This is a BentoML example project, showing you how to serve and deploy open-source Large Language Models using MLC-LLM, a machine learning compiler and high-performance deployment engine for large language models.
See here for a full list of BentoML example projects.
💡 This example is served as a basis for advanced code customization, such as custom model, inference logic or LMDeploy options. For simple LLM hosting with OpenAI compatible endpoint without writing any code, see OpenLLM.
- You have installed Python 3.11+ and
pip
. See the Python downloads page to learn more. - You have a basic understanding of key concepts in BentoML, such as Services. We recommend you read Quickstart first.
- If you want to test the Service locally, you need a Nvidia GPU with at least 20G VRAM.
- This example uses Llama 3. Make sure you have gained access to the model.
- (Optional) We recommend you create a virtual environment for dependency isolation for this project. See the Conda documentation or the Python documentation for details.
Clone the repo:
git clone https://github.com/bentoml/BentoMLCLLM.git
cd BentoMLCLLM
Install dependencies:
# for cuda 12.1
python3 -m pip install --pre -U -f https://mlc.ai/wheels mlc-llm-nightly-cu121 mlc-ai-nightly-cu121
pip install -r requirements.txt
Compile and pack the model:
# For 8B model
git clone https://huggingface.co/mlc-ai/Llama-3-8B-Instruct-q0f16-MLC
export MLC_MODEL_PATH=Llama-3-8B-Instruct-q0f16-MLC
# For 70B model
git clone https://huggingface.co/mlc-ai/Llama-3-70B-Instruct-q4f16_1-MLC
export MLC_MODEL_PATH=Llama-3-70B-Instruct-q4f16_1-MLC
export MODEL_LIB=$MLC_MODEL_PATH/lib.so
mlc_llm compile $MLC_MODEL_PATH -o $MODEL_LIB --device cuda
Expected output:
...
[2024-06-06 11:51:49] INFO pipeline.py:52: Compiling external modules
[2024-06-06 11:51:49] INFO pipeline.py:52: Compilation complete! Exporting to disk
[2024-06-06 11:51:58] INFO model_metadata.py:95: Total memory usage without KV cache:: 15628.51 MB (Parameters: 15316.51 MB. Temporary buffer: 312.00 MB)
[2024-06-06 11:51:58] INFO model_metadata.py:103: To reduce memory usage, tweak `prefill_chunk_size`, `context_window_size` and `sliding_window_size`
[2024-06-06 11:51:58] INFO compile.py:193: Generated: Llama-3-8B-Instruct-q0f16-MLC/lib.so
Import the model into the BentoML Model Store:
python3 pack_model.py
We have defined a BentoML Service in service.py
. Run bentoml serve
in your project directory to start the Service.
$ bentoml serve .
2024-06-06T12:22:33+0000 [INFO] [cli] Starting production HTTP BentoServer from "service:MLCLLM" listening on http://localhost:3000 (Press CTRL+C to quit)

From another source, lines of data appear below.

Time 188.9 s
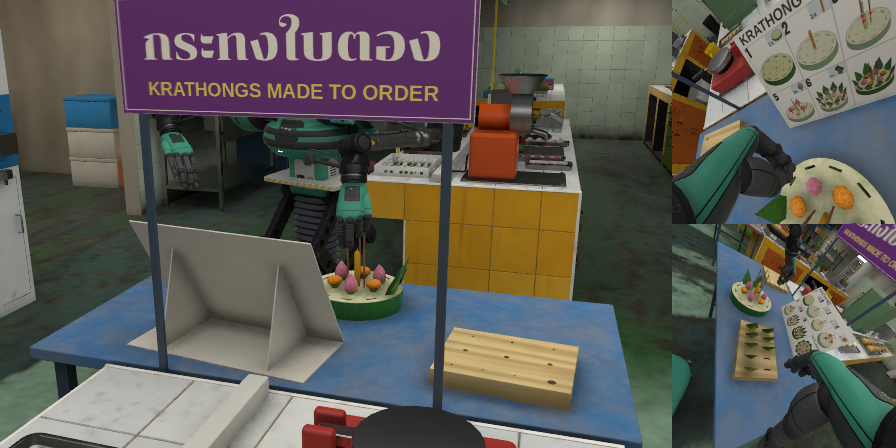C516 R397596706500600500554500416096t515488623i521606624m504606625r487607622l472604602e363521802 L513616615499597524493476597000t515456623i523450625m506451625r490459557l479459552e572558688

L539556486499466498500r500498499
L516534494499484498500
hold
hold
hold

The server is now active at http://localhost:3000. You can interact with it using the Swagger UI or in other different ways.
CURL
curl -X 'POST' \
'http://localhost:3000/generate' \
-H 'accept: text/event-stream' \
-H 'Content-Type: application/json' \
-d '{
"prompt": "Explain superconductors like I'\''m five years old",
"max_tokens": 1024
}'
Python client
import bentoml
with bentoml.SyncHTTPClient("http://localhost:3000") as client:
response_generator = client.generate(
prompt="Explain superconductors like I'm five years old",
max_tokens=1024
)
for response in response_generator:
print(response, end='')
After the Service is ready, you can deploy the application to BentoCloud for better management and scalability. Sign up if you haven't got a BentoCloud account.

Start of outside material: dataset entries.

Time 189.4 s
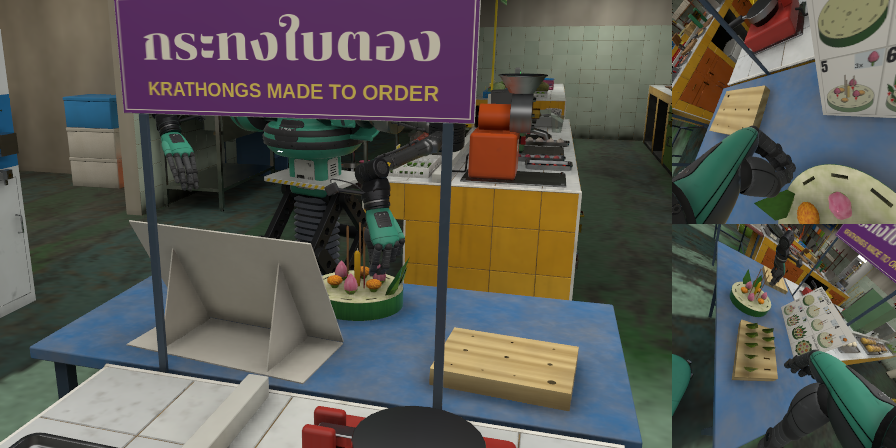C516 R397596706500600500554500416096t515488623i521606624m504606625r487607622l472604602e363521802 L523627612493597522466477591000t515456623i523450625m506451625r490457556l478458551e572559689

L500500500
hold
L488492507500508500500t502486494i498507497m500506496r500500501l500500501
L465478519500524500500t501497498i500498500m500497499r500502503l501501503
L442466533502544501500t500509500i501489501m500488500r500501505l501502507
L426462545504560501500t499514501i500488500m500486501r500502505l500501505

Make sure you have logged in to BentoCloud, then run the following command to deploy it. Note that you need to specify the CUDA version in bentofile.yaml
.
bentoml deploy .
Once the application is up and running on BentoCloud, you can access it via the exposed URL.
Note: For custom deployment in your own infrastructure, use BentoML to generate an OCI-compliant image.